At the petition of the Rostov princes Avraham was ordained to the rank of archimandrite of the monastery of the Theophany.

==Death and veneration==
Abraham died in old age and was buried in the church of the Theophany by his disciples. His relics were found during the time of Grand Prince Vsevolod Georgievich (1176-1212). According to Golubinsky the general church canonization of Abraham was held already by the time of the Makaryev Sobors of 1547–1549. The divine service devoted to Abraham of Rostov, compiled in the imitation of the like to Sergius of Radonezh, was first mentioned in the manuscript collection of the 15th century.

In 1551 Ivan the Terrible, during his military campaign against Khanate of Kazan, made a pilgrimage to the Abraham Monastery before the battles. He took the staff of the saint and upon the successful defeat of Kazan khans he returned it back and ordered the construction of the stone Cathedral of the Theophany in 1553- 1555.

His feast days are: October 29 (November 11) (new style) - finding relics - in the Synaxis of the Kostroma saints, May 23 - in the Synaxis of Rostov-Yaroslavski Saints and in the Synaxis of the Karelian Saints - May 21 (dates are given according to the Julian calendar).

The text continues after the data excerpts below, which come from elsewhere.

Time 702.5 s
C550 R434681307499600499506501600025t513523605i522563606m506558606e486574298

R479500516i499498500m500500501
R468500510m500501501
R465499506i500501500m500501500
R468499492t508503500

==Years of life and activity==
The legend of the saint indicates 1010 as the date of his death, but most historians recognize this date to be wrong. Nikolay Karamzin indicated, that Abraham was acting in Rostov during or after Andrey Bogolyubsky (c. 1111 – 1174). The activity of Abraham in Rostov dates from 1073 to 1077 years according to Vasily Klyuchevsky; Macarius Bulgakov refers it to (?)-1045 years, Andrei Titov - the end of the XI - the beginning of the XII century, Filaret (Gumilevsky) - the beginning of the XII century.

Evgeny Golubinsky was skeptical about the very fact of the existence of Abraham, apparently considering him a single person with Abraham Galitzki and referring his activity to the last quarter of the fourteenth century (according to the legend, the latter lived the same years as Yury Dmitrievich, born in 1374). Arseny Kadlubovsky does not consider Abraham to be the founder of the Theophany Monastery, and also relates his life to the fourteenth century.